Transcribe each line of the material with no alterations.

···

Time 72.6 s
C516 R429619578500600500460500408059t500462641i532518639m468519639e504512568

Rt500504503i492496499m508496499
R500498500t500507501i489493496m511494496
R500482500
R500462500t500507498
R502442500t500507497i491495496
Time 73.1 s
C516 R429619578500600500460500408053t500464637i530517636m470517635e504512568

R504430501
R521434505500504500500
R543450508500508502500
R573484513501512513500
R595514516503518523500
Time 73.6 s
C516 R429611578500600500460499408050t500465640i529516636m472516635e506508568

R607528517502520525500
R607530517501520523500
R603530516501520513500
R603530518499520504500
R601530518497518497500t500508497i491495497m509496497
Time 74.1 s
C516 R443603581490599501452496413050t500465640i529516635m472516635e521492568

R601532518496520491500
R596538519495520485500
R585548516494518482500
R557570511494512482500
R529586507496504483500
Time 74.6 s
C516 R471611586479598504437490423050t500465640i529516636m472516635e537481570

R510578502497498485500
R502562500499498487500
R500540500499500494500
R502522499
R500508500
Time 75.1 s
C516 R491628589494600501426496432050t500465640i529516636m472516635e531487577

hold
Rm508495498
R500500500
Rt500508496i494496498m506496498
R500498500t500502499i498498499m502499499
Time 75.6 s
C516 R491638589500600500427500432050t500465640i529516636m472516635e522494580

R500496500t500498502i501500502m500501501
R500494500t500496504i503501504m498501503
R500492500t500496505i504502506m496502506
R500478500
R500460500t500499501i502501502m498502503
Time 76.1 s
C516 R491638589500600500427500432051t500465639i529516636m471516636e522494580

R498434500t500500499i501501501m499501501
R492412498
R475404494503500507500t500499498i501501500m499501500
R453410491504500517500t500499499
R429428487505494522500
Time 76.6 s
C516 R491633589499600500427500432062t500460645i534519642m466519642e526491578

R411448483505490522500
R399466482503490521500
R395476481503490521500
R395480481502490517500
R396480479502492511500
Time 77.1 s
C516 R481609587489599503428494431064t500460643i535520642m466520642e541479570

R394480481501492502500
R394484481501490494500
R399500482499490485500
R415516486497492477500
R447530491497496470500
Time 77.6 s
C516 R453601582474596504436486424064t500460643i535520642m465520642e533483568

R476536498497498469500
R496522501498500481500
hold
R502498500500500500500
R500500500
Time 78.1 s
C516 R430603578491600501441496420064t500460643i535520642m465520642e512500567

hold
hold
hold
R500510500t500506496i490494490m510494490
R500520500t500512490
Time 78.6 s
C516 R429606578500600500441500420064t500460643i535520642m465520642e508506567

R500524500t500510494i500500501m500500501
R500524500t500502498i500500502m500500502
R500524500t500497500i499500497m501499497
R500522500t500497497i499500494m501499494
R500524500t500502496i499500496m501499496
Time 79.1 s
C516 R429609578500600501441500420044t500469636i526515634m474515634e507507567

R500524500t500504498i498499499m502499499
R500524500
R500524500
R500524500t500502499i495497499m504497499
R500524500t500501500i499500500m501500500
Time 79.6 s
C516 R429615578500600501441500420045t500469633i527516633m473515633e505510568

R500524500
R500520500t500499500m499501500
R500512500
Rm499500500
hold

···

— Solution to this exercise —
Time 72.6 s
C516 R429619578500600500460500408059t500462641i532518639m468519639e504512568

Rt500504503i492496499m508496499
R500498500t500507501i489493496m511494496
R500482500
R500462500t500507498
R502442500t500507497i491495496
Time 73.1 s
C516 R429619578500600500460500408053t500464637i530517636m470517635e504512568

R504430501
R521434505500504500500
R543450508500508502500
R573484513501512513500
R595514516503518523500
Time 73.6 s
C516 R429611578500600500460499408050t500465640i529516636m472516635e506508568

R607528517502520525500
R607530517501520523500
R603530516501520513500
R603530518499520504500
R601530518497518497500t500508497i491495497m509496497
Time 74.1 s
C516 R443603581490599501452496413050t500465640i529516635m472516635e521492568

R601532518496520491500
R596538519495520485500
R585548516494518482500
R557570511494512482500
R529586507496504483500
Time 74.6 s
C516 R471611586479598504437490423050t500465640i529516636m472516635e537481570

R510578502497498485500
R502562500499498487500
R500540500499500494500
R502522499
R500508500
Time 75.1 s
C516 R491628589494600501426496432050t500465640i529516636m472516635e531487577

hold
Rm508495498
R500500500
Rt500508496i494496498m506496498
R500498500t500502499i498498499m502499499
Time 75.6 s
C516 R491638589500600500427500432050t500465640i529516636m472516635e522494580

R500496500t500498502i501500502m500501501
R500494500t500496504i503501504m498501503
R500492500t500496505i504502506m496502506
R500478500
R500460500t500499501i502501502m498502503
Time 76.1 s
C516 R491638589500600500427500432051t500465639i529516636m471516636e522494580

R498434500t500500499i501501501m499501501
R492412498
R475404494503500507500t500499498i501501500m499501500
R453410491504500517500t500499499
R429428487505494522500
Time 76.6 s
C516 R491633589499600500427500432062t500460645i534519642m466519642e526491578

R411448483505490522500
R399466482503490521500
R395476481503490521500
R395480481502490517500
R396480479502492511500
Time 77.1 s
C516 R481609587489599503428494431064t500460643i535520642m466520642e541479570

R394480481501492502500
R394484481501490494500
R399500482499490485500
R415516486497492477500
R447530491497496470500
Time 77.6 s
C516 R453601582474596504436486424064t500460643i535520642m465520642e533483568

R476536498497498469500
R496522501498500481500
hold
R502498500500500500500
R500500500
Time 78.1 s
C516 R430603578491600501441496420064t500460643i535520642m465520642e512500567

hold
hold
hold
R500510500t500506496i490494490m510494490
R500520500t500512490
Time 78.6 s
C516 R429606578500600500441500420064t500460643i535520642m465520642e508506567

R500524500t500510494i500500501m500500501
R500524500t500502498i500500502m500500502
R500524500t500497500i499500497m501499497
R500522500t500497497i499500494m501499494
R500524500t500502496i499500496m501499496
Time 79.1 s
C516 R429609578500600501441500420044t500469636i526515634m474515634e507507567

R500524500t500504498i498499499m502499499
R500524500
R500524500
R500524500t500502499i495497499m504497499
R500524500t500501500i499500500m501500500
Time 79.6 s
C516 R429615578500600501441500420045t500469633i527516633m473515633e505510568

R500524500
R500520500t500499500m499501500
R500512500
Rm499500500
hold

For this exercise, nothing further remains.